Die Täuschungsabsicht sei evident, nicht nur weil abgeschrieben wurde, sondern auch weil „die entsprechenden Quellen nie angegeben wurden, ja mehr noch: wenn immer andere Quellen angegeben wurden, in denen sich die Formulierungen so aber nie finden.“ Mit anderen Worten: Der Vorstandsvorsitzende der ÖBB hat demnach auf Quellen verwiesen, die er aber nie benützt hat, die tatsächlichen Texte, von denen er abgeschrieben hat, aber nicht übernommen. Das passt tatsächlich nicht zur Ehrerklärung am Beginn, „die Diplomarbeit selbständig verfasst“ zu haben, und keine anderen Quellen, „als die angegebenen“ benutzt zu haben.

Sogar Beistrich- und Grammatikfehler hat der ÖBB-Vorstandsvorsitzende einfach übernommen.
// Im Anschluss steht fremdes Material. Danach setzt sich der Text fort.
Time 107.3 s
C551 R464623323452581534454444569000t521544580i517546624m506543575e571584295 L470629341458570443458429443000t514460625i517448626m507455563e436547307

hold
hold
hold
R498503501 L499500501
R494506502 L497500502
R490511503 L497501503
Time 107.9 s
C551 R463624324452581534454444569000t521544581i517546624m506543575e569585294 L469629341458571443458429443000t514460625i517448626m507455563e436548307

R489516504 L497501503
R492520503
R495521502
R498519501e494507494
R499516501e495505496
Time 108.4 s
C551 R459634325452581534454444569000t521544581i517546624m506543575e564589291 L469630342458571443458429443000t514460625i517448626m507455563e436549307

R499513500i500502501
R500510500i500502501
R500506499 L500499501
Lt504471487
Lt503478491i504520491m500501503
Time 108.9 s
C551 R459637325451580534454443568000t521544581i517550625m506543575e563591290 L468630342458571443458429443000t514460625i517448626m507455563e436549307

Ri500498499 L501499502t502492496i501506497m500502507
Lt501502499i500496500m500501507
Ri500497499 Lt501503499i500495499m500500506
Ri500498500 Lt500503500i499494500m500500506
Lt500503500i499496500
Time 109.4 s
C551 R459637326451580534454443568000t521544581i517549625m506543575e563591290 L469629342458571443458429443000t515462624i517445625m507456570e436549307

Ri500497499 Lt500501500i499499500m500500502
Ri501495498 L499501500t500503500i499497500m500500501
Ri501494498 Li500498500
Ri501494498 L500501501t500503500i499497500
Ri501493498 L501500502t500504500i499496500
Weber: „Matthä hat die Plagiate mit anderen Quellen ‚garniert‘, um eigene Literaturarbeit vorzutäuschen. Das war eine bewusste Entscheidung für Täuschung, kein Fehler. Die Arbeit ist so verlogen, dass einem das Grausen kommt.“ Und: „Selbst das Schlusswort wurde dreist plagiiert.“

Stefan Webers vernichtender Befund

„Eklatante Schwachstellen im Universitätsgesetz“

Stefan Weber überführte in der Vergangenheit schon andere prominente Persönlichkeiten des Plagiats, wobei, wie er unterstreicht, Matthä nun besonders hervorsticht. Angesprochen darauf, dass etwa Justizministerin Alma Zadic (Grüne) ihren Doktortitel dennoch behalten durfte: „Ich nehme das Bildungsministerium nicht mehr ernst. Ich bin mittlerweile nicht der einzige Wissenschaftler, der eklatante Schwachstellen im Universitätsgesetz zu guter wissenschaftlicher Praxis erkannt hat.“

Durfte ihren Doktortitel behalten, trat trotz schwerer Vorwürfe nicht zurück: Justizministerin Alma Zadic (Grüne).APA/EVA MANHART

Wäre sein Vorwurf falsch gewesen, hätten ihn ja Zadic oder auch Ex-Arbeitsministerin Christine Aschbacher (ÖVP), die wegen der Vorwürfe immerhin zurücktrat, wegen „vermeintlich falschen Tatsachenbehauptungen“ klagen können. „Sie tragen halt ihre Titel weiterhin, das hat in Österreich und in der Slowakei aber nichts mit Plagiatsdetektion, sondern mit Hochschulkorruption zu tun.“

Fragwürdiges Sittenbild an Unis und in Führungsetagen

Fazit: Sollten die heimischen Universitäten bei ihrer Qualitätssicherung nicht nachbessern, wird es bald leichter, einen Magister zu erhalten, als eine Lehre abzuschließen. Schließlich genügt es dann mittels Copy/Paste seitenweise Texte vom Internet zu übernehmen und mit anderen – sprich: falschen – Literaturverweisen zu versehen. Ohne auch nur ansatzweise den Willen zu wissenschaftlicher Arbeit erkennen zu lassen, ist man auch schon zum Magister geworden. Was für Berufsausbildungen gilt, trifft dann auch auf akademische Studien zu: Bei geringeren Standards leidet das Niveau, und das wird zunehmend spürbar.

Bemerkenswert ist auch die Selbstverständlichkeit, mit der sich Personen in Führungsetagen ohne erkennbares Schuldbewusstsein ihre akademischen Titel erschleichen. Hier zeigt sich ein mehr als fragwürdiges Sittenbild. Von ernsthaftem Arbeiten zeugt das nicht.